SEATTLE HAS A CONFLICTED SELF-IMAGE. Part of it is self-image via negation: We know very well what we don't want to be--specifically, Los Angeles. We're a growing, ambitious city, but we don't want sprawl, and we most certainly don't want block after block of the sorts of tall, view-obliterating apartment buildings that have worked to absorb increasing populations in other urban areas.

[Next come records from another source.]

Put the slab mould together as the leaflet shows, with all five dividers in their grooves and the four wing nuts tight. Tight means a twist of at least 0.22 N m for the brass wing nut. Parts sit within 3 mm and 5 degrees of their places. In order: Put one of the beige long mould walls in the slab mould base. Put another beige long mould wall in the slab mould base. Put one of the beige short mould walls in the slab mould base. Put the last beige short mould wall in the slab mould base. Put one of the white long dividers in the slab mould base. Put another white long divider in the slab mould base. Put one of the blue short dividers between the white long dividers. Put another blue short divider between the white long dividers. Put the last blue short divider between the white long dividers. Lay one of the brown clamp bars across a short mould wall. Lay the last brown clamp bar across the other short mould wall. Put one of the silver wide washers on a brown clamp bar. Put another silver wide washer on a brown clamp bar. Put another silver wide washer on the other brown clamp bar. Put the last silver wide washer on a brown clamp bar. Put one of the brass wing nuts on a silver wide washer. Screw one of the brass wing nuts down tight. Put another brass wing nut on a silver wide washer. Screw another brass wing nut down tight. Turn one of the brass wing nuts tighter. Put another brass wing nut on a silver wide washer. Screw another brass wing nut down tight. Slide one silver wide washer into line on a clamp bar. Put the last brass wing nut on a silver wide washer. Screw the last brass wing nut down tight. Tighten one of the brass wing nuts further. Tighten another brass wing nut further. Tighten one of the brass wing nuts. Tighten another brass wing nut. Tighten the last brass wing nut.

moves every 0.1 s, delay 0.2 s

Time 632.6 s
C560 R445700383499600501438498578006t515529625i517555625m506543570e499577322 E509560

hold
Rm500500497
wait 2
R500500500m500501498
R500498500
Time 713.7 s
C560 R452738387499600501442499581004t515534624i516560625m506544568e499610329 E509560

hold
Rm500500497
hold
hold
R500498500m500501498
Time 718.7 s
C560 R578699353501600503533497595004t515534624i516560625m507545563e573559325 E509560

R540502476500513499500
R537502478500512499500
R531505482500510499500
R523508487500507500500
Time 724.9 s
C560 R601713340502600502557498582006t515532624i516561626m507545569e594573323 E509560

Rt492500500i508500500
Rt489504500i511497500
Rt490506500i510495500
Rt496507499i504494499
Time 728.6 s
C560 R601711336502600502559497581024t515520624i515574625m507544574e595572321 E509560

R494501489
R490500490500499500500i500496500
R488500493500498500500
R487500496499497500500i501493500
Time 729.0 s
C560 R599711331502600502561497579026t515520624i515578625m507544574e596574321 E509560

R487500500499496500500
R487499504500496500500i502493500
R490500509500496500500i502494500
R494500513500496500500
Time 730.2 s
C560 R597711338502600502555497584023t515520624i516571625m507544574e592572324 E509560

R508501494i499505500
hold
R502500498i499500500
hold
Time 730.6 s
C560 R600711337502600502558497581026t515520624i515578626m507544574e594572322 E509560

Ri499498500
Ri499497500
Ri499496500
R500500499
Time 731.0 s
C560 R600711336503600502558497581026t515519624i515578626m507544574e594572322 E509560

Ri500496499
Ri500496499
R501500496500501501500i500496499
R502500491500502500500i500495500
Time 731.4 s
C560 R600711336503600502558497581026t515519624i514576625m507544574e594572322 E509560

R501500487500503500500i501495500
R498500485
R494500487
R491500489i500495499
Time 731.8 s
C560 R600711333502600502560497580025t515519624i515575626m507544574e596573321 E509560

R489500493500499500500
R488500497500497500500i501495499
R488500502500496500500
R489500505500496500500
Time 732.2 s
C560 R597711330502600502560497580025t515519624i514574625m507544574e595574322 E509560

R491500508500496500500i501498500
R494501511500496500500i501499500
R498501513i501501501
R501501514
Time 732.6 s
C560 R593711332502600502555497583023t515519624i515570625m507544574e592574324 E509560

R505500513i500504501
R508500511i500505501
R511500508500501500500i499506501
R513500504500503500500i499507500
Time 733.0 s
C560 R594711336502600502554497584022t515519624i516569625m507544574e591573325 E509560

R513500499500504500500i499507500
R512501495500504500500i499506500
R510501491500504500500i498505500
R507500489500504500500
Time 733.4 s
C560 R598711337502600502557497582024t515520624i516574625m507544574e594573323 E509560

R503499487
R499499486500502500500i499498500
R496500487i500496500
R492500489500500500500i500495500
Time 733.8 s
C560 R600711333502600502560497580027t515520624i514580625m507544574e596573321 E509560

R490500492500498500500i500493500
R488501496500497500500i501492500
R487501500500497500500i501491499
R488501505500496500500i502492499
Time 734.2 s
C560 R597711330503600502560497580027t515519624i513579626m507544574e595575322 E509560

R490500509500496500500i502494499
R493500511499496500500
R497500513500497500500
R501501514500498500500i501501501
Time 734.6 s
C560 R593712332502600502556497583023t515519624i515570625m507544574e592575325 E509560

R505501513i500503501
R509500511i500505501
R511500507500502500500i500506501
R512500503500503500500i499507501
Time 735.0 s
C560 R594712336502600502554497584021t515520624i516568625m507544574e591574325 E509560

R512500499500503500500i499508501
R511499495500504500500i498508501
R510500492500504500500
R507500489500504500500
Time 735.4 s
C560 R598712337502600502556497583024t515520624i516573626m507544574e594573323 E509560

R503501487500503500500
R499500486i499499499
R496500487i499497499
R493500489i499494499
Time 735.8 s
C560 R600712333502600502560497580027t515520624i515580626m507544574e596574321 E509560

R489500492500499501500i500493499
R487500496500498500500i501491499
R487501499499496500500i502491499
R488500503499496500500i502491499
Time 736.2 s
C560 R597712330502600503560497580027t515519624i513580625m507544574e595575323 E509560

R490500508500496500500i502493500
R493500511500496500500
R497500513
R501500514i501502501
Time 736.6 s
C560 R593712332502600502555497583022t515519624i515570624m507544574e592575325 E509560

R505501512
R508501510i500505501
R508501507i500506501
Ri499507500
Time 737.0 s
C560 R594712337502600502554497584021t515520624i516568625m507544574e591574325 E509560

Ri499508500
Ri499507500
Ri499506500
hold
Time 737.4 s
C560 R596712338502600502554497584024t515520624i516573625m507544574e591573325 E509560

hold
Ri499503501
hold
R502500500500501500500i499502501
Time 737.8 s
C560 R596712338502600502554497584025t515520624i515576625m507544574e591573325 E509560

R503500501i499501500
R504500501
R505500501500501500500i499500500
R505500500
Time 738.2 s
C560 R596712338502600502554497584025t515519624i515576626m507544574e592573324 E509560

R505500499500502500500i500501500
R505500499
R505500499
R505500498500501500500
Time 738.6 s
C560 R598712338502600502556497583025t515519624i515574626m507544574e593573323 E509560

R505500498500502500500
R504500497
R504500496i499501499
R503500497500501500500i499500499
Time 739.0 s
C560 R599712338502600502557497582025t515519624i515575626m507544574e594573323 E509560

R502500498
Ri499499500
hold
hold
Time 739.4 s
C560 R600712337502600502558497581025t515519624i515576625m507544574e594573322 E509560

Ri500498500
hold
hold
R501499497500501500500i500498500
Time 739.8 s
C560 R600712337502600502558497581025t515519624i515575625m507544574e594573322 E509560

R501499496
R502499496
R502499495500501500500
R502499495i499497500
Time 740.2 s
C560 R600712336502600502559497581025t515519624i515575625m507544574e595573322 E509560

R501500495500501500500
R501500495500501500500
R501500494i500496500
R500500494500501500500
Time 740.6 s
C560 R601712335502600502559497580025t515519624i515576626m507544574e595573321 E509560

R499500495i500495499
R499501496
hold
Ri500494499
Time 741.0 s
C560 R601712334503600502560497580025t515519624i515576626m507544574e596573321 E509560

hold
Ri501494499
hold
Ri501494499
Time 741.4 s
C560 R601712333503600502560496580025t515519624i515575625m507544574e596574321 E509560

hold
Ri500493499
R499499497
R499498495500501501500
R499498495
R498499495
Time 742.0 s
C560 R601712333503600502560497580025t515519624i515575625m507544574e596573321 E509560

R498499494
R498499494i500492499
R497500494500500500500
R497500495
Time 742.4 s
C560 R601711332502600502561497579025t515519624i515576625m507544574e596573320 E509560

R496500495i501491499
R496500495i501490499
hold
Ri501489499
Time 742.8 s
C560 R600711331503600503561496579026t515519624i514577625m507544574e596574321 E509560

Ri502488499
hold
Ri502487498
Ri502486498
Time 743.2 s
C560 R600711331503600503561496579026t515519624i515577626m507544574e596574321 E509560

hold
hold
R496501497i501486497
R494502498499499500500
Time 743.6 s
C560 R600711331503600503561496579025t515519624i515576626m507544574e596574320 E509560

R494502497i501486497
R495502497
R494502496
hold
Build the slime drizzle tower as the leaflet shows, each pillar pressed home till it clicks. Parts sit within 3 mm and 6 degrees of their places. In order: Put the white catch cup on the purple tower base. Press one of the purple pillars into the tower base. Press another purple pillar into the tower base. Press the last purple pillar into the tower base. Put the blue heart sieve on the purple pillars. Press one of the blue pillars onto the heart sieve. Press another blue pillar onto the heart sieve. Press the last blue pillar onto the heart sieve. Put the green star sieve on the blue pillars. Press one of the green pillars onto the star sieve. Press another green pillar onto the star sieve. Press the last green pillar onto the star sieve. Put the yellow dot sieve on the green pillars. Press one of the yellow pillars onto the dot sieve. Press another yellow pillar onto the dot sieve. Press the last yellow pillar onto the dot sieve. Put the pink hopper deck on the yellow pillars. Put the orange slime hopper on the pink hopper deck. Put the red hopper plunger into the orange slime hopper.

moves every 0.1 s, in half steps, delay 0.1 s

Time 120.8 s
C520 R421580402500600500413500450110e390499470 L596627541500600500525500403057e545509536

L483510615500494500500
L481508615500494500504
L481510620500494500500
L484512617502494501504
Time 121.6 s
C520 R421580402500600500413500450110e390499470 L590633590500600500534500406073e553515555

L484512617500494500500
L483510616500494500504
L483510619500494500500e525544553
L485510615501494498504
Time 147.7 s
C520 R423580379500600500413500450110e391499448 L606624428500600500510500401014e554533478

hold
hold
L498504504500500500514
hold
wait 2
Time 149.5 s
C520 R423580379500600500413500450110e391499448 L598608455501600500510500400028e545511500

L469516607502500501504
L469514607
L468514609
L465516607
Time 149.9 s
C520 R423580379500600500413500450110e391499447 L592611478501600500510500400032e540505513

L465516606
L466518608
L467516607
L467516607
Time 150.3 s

Seattle is a city of houses; some 80 percent of our land is zoned for detached, single-family homes, and that land is built out to its limits. Outside our downtown core, we enforce strict height limits that are intended to give even our bustling neighborhood commercial streets a low-rise, small-town Main Street character. New buildings on most of these streets can be no higher than 40 feet. We aggressively defend our views of the water and the mountains, views no neighborhood group has ever willingly traded for the side of a concrete and glass highrise. But if trends of the past decade continue, we're going to grow as a city, and we thus need to build. If we don't want to build out, creating sprawl, we're going to have to build up and pack more people into existing buildings, creating density.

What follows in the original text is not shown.